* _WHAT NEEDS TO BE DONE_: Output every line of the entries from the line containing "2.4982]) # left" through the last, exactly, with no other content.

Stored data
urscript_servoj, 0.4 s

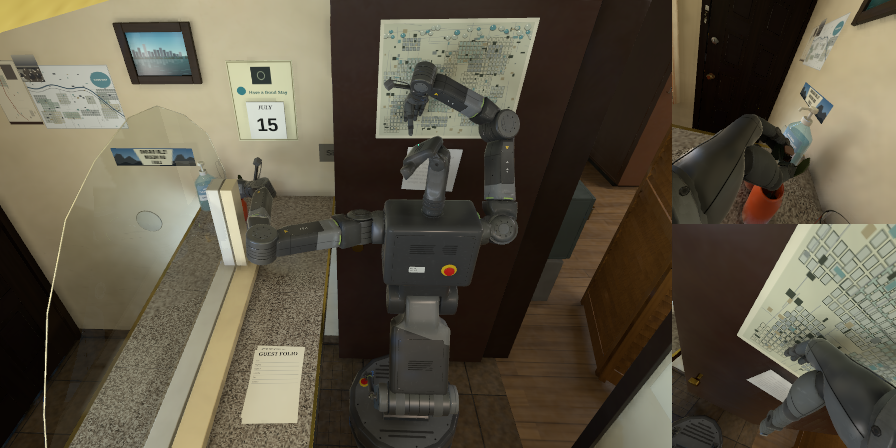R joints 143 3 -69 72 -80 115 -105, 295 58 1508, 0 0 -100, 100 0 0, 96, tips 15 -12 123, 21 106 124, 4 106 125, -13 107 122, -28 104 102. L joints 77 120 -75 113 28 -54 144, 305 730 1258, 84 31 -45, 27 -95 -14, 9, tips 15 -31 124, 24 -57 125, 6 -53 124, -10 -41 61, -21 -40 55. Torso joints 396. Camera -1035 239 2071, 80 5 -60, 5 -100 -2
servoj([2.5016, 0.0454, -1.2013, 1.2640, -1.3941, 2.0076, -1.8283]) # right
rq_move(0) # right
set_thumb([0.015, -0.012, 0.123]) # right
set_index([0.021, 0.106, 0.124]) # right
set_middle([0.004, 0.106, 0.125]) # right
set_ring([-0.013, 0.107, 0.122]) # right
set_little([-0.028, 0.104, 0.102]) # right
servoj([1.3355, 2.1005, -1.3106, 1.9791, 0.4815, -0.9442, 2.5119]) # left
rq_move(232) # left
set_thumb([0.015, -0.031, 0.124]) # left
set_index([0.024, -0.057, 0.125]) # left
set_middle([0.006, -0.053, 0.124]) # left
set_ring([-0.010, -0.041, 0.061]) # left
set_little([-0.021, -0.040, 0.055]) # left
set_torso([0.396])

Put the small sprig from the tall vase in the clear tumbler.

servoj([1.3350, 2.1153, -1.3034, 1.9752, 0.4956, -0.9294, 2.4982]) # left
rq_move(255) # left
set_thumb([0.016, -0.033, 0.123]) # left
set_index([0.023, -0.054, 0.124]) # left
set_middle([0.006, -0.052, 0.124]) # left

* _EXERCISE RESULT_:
servoj([1.3350, 2.1153, -1.3034, 1.9752, 0.4956, -0.9294, 2.4982]) # left
rq_move(255) # left
set_thumb([0.016, -0.033, 0.123]) # left
set_index([0.023, -0.054, 0.124]) # left
set_middle([0.006, -0.052, 0.124]) # left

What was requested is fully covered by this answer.